Higher ADC resolutions improve the SNR to a limit. Figure 4-21 displays the effect of varying the ADC LSB size for a 260 mV amplitude pulse. The SNR drops when the ADC least significant bit (LSB) is greater than 5 mV. In this case, a 10-bit ADC with a 2 V to 3 V full-scale voltage is sufficient for maximizing SNR.
Taking multiple ADC samples of the signal before the LED is enabled is effective in systems that measure the ambient light level before the LED is enabled. This is displayed as NBASE in Table 2-1. The benefit is shown in Figure 4-20. Because the LED is not enabled for these ADC samples, low power is consumed when taking the multiple ADC samples before the LED is enabled.
If the ADC sample rate is different from the examples in Table 2-1, take samples for the same amount of time as done in Table 2-1. For example, if a 5 µs tSAMP is used with τ1 and τ2 set to 15 µs, take 40 base samples and 16 top samples.
Averaging the multiple ADC samples together is an effective way to process the ADC samples. Using a digital matched filter improves the SNR further. The matched filter weighs each sample by the noiseless DC-removed waveform voltage before averaging the samples together. An example DC-removed waveform and corresponding filter weights are shown in Figure 4-7 and Figure 4-8. The filter weights can be obtained dynamically by averaging measured each DC-removed ADC sample across multiple pulses. While the matched filter is more complex than the averaging filter, it can be used to increase the SNR without affecting power consumption.
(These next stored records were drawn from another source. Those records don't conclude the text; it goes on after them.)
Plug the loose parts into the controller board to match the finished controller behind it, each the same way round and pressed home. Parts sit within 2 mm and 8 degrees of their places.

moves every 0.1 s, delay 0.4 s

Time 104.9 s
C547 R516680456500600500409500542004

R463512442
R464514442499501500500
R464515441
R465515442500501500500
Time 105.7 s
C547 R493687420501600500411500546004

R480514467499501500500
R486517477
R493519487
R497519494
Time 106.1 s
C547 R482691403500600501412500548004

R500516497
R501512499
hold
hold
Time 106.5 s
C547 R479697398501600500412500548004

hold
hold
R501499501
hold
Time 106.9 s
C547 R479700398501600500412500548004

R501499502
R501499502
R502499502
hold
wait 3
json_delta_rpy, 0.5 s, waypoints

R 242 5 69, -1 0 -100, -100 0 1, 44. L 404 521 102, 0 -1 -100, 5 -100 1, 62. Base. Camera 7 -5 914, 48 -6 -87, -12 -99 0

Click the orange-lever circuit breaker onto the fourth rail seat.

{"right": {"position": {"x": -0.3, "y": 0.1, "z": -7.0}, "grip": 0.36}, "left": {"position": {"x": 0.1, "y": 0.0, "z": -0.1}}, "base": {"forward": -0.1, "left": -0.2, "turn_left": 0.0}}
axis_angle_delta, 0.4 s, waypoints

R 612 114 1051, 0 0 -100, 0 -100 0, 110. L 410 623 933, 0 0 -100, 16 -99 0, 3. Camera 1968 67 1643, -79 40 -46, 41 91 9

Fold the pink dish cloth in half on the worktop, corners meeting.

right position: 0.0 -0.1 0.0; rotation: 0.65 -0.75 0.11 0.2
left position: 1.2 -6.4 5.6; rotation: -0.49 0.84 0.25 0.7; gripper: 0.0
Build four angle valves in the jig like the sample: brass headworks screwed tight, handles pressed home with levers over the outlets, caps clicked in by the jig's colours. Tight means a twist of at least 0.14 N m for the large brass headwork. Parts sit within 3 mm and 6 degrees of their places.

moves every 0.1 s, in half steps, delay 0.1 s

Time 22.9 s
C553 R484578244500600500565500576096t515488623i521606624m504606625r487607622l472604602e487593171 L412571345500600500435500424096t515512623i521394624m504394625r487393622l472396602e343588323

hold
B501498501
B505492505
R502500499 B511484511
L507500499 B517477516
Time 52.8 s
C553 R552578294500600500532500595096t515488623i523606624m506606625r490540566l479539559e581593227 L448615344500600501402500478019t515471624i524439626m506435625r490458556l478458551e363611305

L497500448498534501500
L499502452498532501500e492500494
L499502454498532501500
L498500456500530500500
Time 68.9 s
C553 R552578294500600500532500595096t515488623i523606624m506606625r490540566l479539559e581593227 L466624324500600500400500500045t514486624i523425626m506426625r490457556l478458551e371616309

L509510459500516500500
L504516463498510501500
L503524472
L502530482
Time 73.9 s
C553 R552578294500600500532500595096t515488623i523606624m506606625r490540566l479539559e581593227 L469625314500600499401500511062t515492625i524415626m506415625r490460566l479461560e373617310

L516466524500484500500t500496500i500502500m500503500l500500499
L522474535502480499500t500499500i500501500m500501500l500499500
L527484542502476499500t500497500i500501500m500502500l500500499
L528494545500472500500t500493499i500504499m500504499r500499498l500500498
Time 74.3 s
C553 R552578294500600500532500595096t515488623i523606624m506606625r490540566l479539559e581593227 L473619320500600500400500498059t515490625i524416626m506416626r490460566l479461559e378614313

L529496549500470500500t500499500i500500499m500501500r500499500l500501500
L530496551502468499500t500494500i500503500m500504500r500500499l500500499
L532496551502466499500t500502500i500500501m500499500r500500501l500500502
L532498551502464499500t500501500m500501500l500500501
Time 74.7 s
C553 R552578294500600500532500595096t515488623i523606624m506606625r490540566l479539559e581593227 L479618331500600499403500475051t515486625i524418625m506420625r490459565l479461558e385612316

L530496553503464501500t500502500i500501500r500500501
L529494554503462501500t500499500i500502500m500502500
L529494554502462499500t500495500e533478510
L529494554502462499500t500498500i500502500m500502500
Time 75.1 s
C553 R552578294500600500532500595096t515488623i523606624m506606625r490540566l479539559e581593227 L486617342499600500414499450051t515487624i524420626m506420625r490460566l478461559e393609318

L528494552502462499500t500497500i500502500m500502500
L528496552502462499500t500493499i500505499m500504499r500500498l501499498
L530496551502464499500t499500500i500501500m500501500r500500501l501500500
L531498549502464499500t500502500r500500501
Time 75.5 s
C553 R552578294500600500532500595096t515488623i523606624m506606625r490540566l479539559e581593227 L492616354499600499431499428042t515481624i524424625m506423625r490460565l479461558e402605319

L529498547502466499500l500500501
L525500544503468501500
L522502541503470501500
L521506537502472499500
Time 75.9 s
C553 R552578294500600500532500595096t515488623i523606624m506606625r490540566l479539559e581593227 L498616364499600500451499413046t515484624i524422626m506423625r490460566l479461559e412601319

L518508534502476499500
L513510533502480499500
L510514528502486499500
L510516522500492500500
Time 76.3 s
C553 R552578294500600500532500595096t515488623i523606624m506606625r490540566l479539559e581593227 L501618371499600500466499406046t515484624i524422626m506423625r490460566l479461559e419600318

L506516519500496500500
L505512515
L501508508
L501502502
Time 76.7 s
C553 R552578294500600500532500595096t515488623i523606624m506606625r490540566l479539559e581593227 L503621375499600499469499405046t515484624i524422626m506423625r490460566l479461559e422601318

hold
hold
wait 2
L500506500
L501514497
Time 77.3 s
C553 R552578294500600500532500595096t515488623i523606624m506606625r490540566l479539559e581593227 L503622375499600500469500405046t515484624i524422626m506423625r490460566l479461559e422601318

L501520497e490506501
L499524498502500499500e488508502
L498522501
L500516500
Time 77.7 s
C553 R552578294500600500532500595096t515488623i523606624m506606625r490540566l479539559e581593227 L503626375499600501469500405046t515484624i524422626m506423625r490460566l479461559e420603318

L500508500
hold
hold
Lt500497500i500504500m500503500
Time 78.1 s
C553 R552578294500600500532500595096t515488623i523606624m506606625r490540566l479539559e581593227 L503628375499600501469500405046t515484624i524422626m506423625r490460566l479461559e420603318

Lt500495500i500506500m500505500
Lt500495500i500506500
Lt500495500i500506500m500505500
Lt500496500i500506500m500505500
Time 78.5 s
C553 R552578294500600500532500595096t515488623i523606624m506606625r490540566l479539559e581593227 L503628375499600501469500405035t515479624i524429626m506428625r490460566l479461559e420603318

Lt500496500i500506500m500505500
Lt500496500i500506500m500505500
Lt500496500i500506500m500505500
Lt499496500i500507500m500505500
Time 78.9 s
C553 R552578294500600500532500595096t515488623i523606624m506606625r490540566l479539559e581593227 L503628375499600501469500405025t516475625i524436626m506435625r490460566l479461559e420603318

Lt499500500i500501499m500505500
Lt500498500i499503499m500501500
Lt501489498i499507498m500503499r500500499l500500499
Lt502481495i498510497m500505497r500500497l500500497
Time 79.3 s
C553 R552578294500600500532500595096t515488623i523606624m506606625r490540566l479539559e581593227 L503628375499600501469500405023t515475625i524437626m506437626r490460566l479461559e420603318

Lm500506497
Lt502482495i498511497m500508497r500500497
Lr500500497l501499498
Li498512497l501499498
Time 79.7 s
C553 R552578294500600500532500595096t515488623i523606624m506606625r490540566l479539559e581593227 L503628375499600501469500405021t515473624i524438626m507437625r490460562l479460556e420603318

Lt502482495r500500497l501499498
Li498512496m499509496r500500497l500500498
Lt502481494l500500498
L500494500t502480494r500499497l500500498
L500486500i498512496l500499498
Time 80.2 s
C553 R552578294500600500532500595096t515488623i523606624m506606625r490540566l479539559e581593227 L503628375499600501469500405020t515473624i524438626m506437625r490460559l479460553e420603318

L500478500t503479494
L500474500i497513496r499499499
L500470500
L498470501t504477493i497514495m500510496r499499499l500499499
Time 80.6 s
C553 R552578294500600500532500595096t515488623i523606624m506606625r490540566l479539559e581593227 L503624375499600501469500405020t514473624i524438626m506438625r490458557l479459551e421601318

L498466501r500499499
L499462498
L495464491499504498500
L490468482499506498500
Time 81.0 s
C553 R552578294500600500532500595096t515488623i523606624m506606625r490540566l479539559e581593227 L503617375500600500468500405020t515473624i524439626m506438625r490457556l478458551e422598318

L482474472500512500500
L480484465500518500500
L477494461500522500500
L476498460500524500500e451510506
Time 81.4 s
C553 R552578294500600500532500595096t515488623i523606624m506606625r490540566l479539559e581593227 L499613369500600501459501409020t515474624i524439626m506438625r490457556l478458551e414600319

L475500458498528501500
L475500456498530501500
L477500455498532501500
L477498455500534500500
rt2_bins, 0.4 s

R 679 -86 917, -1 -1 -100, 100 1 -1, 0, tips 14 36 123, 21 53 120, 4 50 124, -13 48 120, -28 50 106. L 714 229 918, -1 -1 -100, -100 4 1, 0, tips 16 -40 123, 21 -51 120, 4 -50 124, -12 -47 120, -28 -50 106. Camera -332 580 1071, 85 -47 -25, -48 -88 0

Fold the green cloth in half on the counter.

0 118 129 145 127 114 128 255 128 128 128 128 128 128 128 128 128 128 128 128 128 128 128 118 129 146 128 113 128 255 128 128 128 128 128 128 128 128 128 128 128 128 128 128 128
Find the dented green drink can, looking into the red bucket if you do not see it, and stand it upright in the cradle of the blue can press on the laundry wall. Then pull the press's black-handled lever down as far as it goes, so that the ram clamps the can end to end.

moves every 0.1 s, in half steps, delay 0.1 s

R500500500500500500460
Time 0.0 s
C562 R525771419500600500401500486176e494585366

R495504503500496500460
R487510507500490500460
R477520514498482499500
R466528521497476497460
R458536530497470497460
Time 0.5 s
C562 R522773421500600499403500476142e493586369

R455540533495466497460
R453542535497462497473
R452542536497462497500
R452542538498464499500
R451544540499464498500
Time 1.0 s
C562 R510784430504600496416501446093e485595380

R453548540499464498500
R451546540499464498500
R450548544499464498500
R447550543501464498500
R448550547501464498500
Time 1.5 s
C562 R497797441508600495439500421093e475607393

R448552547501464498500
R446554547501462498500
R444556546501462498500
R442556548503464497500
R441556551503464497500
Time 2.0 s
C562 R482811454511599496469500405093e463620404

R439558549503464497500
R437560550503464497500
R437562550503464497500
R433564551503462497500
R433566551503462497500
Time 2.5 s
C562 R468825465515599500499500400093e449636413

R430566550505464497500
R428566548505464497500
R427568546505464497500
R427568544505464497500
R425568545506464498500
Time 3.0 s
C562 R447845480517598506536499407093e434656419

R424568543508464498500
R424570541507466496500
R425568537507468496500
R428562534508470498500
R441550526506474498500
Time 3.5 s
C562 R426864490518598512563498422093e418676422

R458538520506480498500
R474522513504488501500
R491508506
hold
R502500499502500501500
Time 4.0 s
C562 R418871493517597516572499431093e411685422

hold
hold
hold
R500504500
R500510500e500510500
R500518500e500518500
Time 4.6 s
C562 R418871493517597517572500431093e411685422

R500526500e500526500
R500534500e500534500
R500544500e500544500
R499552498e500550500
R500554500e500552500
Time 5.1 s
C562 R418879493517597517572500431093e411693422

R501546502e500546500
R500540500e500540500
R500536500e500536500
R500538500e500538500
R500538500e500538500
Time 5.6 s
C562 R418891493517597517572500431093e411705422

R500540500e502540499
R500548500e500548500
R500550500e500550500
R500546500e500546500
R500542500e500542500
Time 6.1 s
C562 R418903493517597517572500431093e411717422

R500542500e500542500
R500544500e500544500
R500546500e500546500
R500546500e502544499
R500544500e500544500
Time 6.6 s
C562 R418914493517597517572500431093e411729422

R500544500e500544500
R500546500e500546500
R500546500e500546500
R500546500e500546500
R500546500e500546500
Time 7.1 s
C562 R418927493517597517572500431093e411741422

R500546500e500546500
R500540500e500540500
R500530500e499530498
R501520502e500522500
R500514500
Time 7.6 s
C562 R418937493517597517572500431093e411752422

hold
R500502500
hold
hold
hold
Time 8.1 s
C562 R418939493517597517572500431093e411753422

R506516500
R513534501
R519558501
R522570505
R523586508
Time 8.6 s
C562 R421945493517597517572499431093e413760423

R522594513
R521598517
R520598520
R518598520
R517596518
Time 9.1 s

It is shown in Figure 4-13 that other digital filters can improve the SNR further. The unconstrained filter has weights optimized for SNR. An example of the unconstrained filter weights is shown in Figure 4-8. The unconstrained filter is included to demonstrate how SNR can be improved beyond matched filtering.
Modeling the photo amplifier system explains why the methods discussed in Section 2 improve the SNR. The model is included here to further the user’s understanding of the system and provide a framework for further optimization.
Calculating the impulse response of the system can be done by modeling the photo input amplifier, photo gain amplifier, and AMUX buffer.